Wife. you have my husband.
god: you have outlived your purpose
dinosaurs: give us another chance
god: fine
dinosaur chicken nuggets: not like this
me: everything has bluetooth these days
dentist: no ya that’s not normal
Millennials hate visitors but love having the most advanced doorbell money can buy.
This is no longer winter this is harassment
Her: undress me with your words
Me: ummm… There’s a spider in your panties?
Angel: how will humans start out?
God: small and helpless
Angel: how will they end up?
God: big and helpless
Angel: in between?
God: totally clueless
Angel: what is your deal man?
If the horse track doesn’t open back up soon, I’m gonna lose the only math I remember.
my car is dead & i saw a dead spider under the hood so like, do i need a new spider? i dont know a lot about how cars work
What religious people say: “I have you in my prayers.”

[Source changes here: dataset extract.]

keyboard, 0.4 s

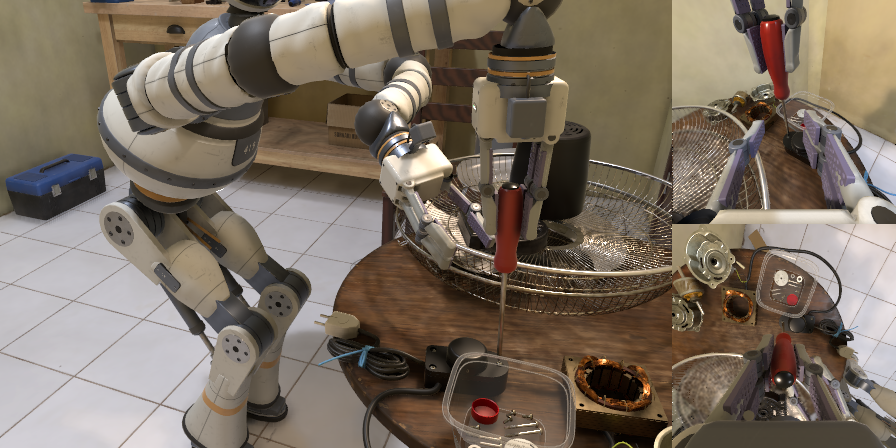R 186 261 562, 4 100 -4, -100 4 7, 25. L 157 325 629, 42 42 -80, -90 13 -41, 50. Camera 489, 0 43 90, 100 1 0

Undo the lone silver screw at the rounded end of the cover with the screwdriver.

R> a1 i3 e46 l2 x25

What non-religious people hear: “I’m trying to raise Aquaman on this cat radio.”
oh you like road-trips? name every road then
My wife does this cute thing. She sets her alarm clock an hour before she has to get up and then hits snooze 27 times. It’s so adorable.
JLo and Ben Affleck are back together, Lindsay Lohan is starring in a new movie, and I’m living in my parents house. Hello 2004
When I get off this leash it’s over for you birches
-my dog
No YOU tried to pet the albino skunk that wandered up from the woods.
Related: Never go outside w/out contacts and YES I need a shower.
absolutely pissing myself over this police chase in LA. man running from police. going over 100mph. but still religiously using his blinker
What a website
Would the person who has been writing my horoscope please lighten up.